Talk recently about Chinese building a pipeline through British Columbia threatens the project's future more than does any statements by First Nations leaders, Robert Redford, Greens or New Democrats.
It's also an indication that the private sector does not get it. The pipeline will only be built if Albertans, British Columbians and B.C. First Nations make a deal.
This must be an Alberta-B.C. negotiation. This is not about the federal government or regulators. And there's no room for foreigners or those financed by them such as Greenpeace, the Sierra Club or groups that are fronts from rival oil producers in Venezuela, Saudi Arabia or Russia.
It's apparent to me that some opaque "environmental groups" don't disclose their donors or real agendas and have targeted Canada's oil sands. I have written about ending foreign intervention in the regulatory process and foreigners are being excluded. This is not about what companies and their foreign customers want to do. Here is the playbook for a deal:
1. A pipeline through B.C.'s pristine territory must be built and operated with a minimum environmental impact. The pipeline should be buried, have sensors all along the way and lands post-construction should be returned to their original state. This pipeline should be leak- proof. If such safeguards add $5 or more to the cost of a barrel then so be it.

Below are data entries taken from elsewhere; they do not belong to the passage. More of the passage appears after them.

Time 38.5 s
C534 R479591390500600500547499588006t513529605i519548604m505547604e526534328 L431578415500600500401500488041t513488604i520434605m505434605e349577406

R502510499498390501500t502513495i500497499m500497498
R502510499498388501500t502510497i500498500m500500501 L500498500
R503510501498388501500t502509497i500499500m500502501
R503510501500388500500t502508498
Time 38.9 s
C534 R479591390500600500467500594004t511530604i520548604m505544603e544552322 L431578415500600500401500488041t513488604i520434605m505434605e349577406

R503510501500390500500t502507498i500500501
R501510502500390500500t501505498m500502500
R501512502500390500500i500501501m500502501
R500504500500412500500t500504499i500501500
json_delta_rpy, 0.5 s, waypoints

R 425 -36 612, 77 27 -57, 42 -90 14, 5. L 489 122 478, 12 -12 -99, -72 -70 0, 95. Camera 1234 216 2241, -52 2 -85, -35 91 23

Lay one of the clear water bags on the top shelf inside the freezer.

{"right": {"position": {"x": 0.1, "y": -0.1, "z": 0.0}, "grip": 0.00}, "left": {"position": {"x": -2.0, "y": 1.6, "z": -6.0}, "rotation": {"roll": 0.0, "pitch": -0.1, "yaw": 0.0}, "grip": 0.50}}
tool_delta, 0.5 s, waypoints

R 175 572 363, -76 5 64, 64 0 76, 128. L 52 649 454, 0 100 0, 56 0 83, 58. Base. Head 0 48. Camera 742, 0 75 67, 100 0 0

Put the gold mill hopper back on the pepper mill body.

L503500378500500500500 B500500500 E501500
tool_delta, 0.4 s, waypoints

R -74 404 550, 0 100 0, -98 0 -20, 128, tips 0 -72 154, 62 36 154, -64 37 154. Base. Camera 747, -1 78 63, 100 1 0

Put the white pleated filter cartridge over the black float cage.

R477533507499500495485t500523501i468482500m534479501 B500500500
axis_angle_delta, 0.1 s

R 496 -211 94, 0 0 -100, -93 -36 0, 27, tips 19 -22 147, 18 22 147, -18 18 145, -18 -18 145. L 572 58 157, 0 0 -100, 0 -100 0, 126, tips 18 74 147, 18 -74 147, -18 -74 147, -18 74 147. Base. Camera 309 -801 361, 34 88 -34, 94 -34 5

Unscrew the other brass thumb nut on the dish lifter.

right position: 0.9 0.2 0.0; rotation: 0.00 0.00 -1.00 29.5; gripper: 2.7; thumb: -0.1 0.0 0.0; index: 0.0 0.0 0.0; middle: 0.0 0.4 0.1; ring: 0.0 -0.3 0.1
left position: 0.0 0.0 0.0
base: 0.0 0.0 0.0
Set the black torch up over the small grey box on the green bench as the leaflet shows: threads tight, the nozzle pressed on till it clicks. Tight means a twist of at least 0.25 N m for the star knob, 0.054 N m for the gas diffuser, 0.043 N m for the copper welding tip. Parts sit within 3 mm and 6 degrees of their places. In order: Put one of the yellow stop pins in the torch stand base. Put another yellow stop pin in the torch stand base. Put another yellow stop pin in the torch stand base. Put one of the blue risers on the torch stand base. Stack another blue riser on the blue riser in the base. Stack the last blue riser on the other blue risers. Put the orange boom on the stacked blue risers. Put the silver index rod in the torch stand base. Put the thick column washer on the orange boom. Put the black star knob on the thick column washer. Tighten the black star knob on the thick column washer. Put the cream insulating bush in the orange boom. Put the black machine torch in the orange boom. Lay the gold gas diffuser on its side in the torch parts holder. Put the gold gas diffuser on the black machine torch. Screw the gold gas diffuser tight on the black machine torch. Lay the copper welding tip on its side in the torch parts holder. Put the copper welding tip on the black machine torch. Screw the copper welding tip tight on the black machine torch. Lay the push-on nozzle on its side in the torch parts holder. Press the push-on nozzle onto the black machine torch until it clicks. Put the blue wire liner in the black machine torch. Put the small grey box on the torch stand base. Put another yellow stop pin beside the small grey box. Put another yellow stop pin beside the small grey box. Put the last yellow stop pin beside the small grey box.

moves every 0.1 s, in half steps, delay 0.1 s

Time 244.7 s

2. British Columbians must share handsomely in the profits from this Alberta oil in the form of a "transmission royalty." In electricity transmission, these are called "wheeling" fees or money paid to jurisdictions for the inconvenience, disruption and potential dangers inherent in running powers lines through their territory.
3. The First Nations' situation is a mess in B.C., thanks to the provincial and federal governments. This won't be cleaned up for decades, so generous First Nations' royalties, equivalent to similar settlements, should be placed in trust for eventual distribution to valid claimants. In addition, First Nations should have the right of first refusal on all jobs and supplier contracts involving these schemes.
4. The Canadian coast guard must supervise all foreign ships picking up or delivering oil in Canadian waters or ports and foreign boats must meet strict safety and integrity standards. The specter of crews from developing nations in rusty boats taking huge amounts of oil along British Columbia's coast and channel is frightening and unacceptable. The costs of supervision and inspection must be paid for by the sellers/buyers of the oil. This would consist of full-time inspector-captains to make sure everything, and everyone, is ship-shape. This is simply a prudent requirement that will, hopefully, insure that there will never be a Valdez event.
5. The oil port operations must also be supervised, at customer expense not taxpayer expense, to prevent dockside or loading spills like the one in China two years ago that released huge amounts of oil in a large port.
6. Railway transport of oil sands to the coast must be optimized too with the same constraints: Government, onboard inspectors must be there at all times to eliminate risk-taking, incompetence or unsafe practices. Rail port and shipping must be Canadian owned, operated and strictly regulated by government officials at customer expense.
Making British Columbians partners with Albertans in the oil sands will prevent interest groups or political aspirants from holding projects hostage. It's also the correct way to proceed. But now there is no guarantee of success.
The oil sector may take a hard line and not share their profits. So may Alberta. The feds may try to force the project. This will simply help the New Democrats win the B.C. election and turn the issue into political theatre that will last for years.
Unless the two provinces get their acts together, the best bet is to push oil sands production by rail and through existing pipelines to the U.S. Then in the fall, the U.S. election will be held and either way, the Keystone XL pipeline will be approved along an altered route. President Obama only postponed it because of politics. Two years before, he approved a bigger oil sands line than Keystone to the U.S. Midwest.
But the pipeline through British Columbia won't happen until there is a dramatic shift in attitude. Albertans must show respect and pay royalties to the people of British Columbia in return for the environmental risk and access they are being asked to give.
The days when decisions about building infrastructure of strategic importance could be left up to the private sector, or imposed by a government, are long gone in democracies like this one.